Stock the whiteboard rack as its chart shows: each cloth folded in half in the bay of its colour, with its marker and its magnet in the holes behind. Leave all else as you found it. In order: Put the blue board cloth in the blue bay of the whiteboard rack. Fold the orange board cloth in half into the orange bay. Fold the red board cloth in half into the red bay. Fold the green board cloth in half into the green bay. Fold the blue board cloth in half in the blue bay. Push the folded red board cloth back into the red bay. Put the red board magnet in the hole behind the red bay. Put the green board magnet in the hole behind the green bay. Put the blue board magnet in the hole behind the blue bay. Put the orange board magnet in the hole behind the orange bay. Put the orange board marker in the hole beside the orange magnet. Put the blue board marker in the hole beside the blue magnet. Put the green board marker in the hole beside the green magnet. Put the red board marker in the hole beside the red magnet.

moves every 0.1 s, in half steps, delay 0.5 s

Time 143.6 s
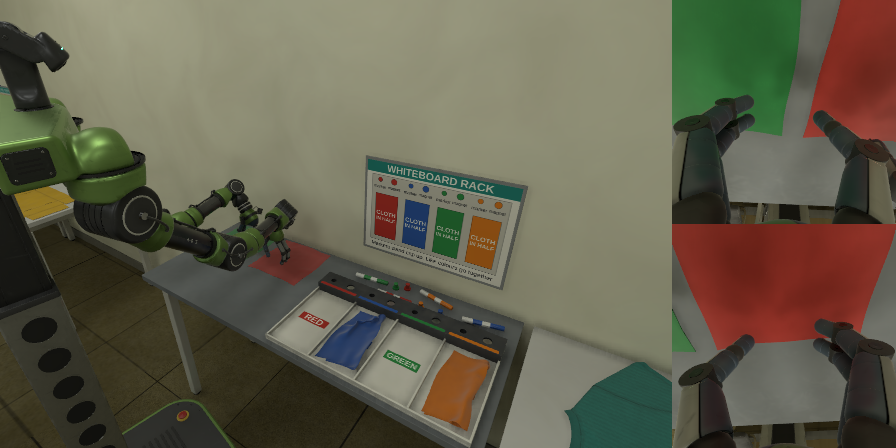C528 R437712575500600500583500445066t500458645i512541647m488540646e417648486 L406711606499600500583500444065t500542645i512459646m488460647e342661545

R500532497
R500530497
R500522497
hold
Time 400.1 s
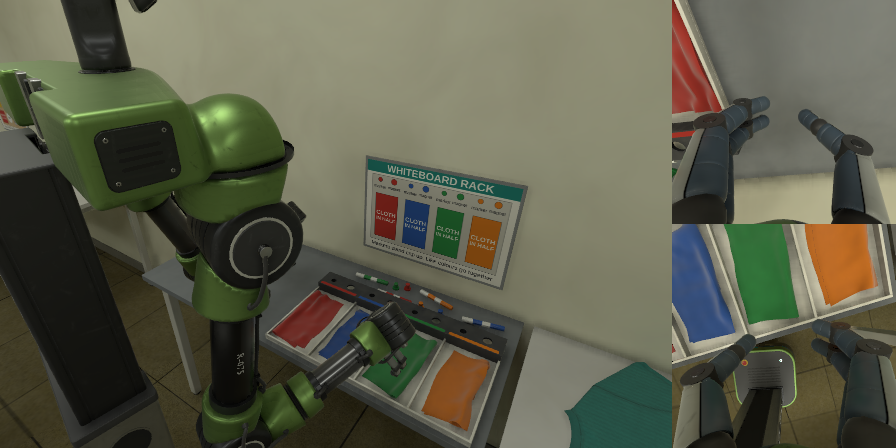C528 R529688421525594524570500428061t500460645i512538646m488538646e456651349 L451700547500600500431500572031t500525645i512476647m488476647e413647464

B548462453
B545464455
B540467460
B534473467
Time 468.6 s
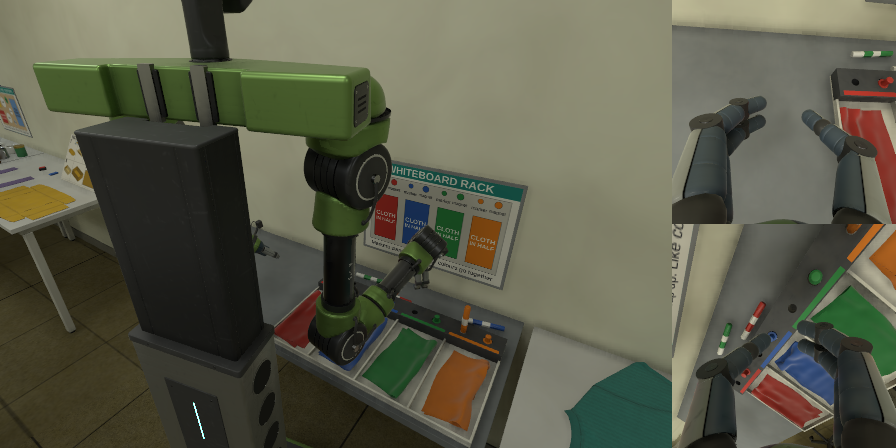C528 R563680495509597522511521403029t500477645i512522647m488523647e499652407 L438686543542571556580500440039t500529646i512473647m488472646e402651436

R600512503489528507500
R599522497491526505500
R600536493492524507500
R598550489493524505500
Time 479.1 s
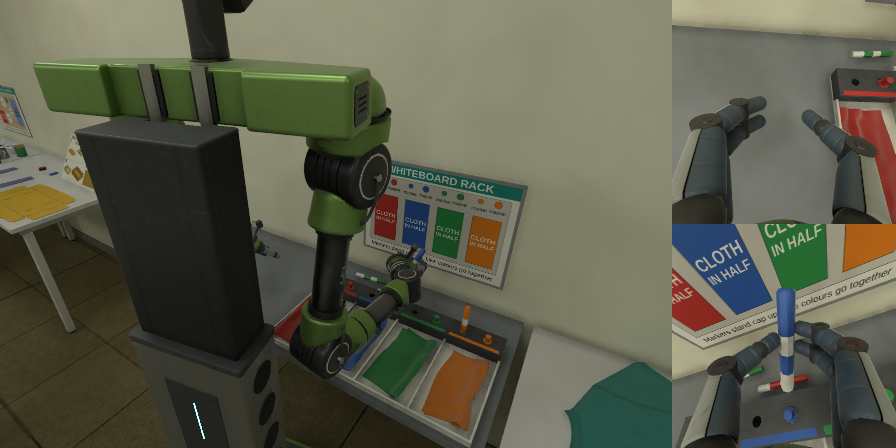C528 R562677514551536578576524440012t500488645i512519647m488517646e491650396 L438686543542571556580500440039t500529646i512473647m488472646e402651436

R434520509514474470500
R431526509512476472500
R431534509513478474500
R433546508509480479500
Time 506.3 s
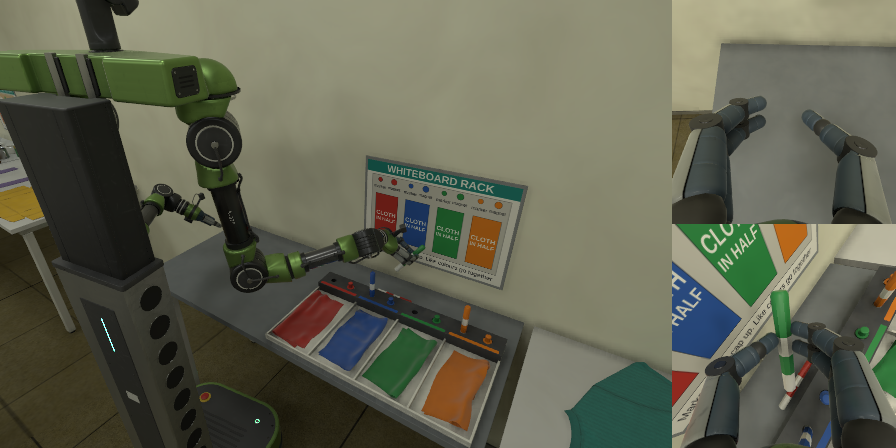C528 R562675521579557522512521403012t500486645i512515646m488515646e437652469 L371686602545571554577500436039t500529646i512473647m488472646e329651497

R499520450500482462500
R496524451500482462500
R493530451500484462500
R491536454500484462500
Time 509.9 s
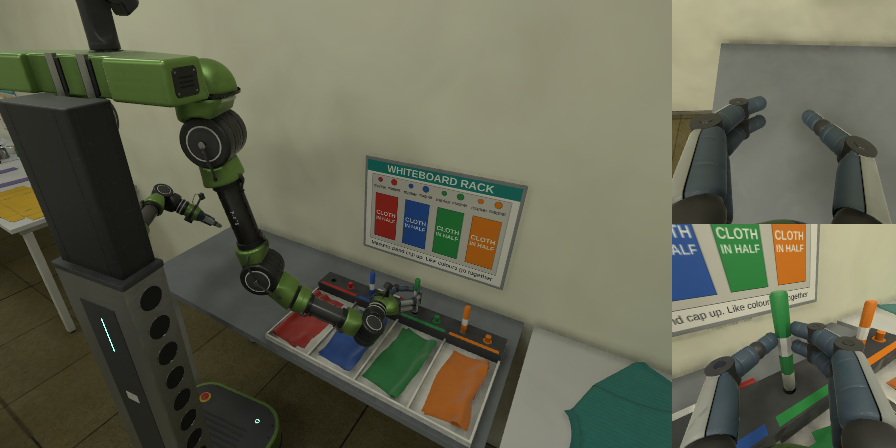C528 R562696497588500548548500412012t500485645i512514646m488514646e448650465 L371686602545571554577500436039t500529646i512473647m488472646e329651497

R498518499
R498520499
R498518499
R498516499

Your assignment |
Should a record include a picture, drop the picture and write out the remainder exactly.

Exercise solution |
Stock the whiteboard rack as its chart shows: each cloth folded in half in the bay of its colour, with its marker and its magnet in the holes behind. Leave all else as you found it. In order: Put the blue board cloth in the blue bay of the whiteboard rack. Fold the orange board cloth in half into the orange bay. Fold the red board cloth in half into the red bay. Fold the green board cloth in half into the green bay. Fold the blue board cloth in half in the blue bay. Push the folded red board cloth back into the red bay. Put the red board magnet in the hole behind the red bay. Put the green board magnet in the hole behind the green bay. Put the blue board magnet in the hole behind the blue bay. Put the orange board magnet in the hole behind the orange bay. Put the orange board marker in the hole beside the orange magnet. Put the blue board marker in the hole beside the blue magnet. Put the green board marker in the hole beside the green magnet. Put the red board marker in the hole beside the red magnet.

moves every 0.1 s, in half steps, delay 0.5 s

Time 143.6 s
C528 R437712575500600500583500445066t500458645i512541647m488540646e417648486 L406711606499600500583500444065t500542645i512459646m488460647e342661545

R500532497
R500530497
R500522497
hold
Time 400.1 s
C528 R529688421525594524570500428061t500460645i512538646m488538646e456651349 L451700547500600500431500572031t500525645i512476647m488476647e413647464

B548462453
B545464455
B540467460
B534473467
Time 468.6 s
C528 R563680495509597522511521403029t500477645i512522647m488523647e499652407 L438686543542571556580500440039t500529646i512473647m488472646e402651436

R600512503489528507500
R599522497491526505500
R600536493492524507500
R598550489493524505500
Time 479.1 s
C528 R562677514551536578576524440012t500488645i512519647m488517646e491650396 L438686543542571556580500440039t500529646i512473647m488472646e402651436

R434520509514474470500
R431526509512476472500
R431534509513478474500
R433546508509480479500
Time 506.3 s
C528 R562675521579557522512521403012t500486645i512515646m488515646e437652469 L371686602545571554577500436039t500529646i512473647m488472646e329651497

R499520450500482462500
R496524451500482462500
R493530451500484462500
R491536454500484462500
Time 509.9 s
C528 R562696497588500548548500412012t500485645i512514646m488514646e448650465 L371686602545571554577500436039t500529646i512473647m488472646e329651497

R498518499
R498520499
R498518499
R498516499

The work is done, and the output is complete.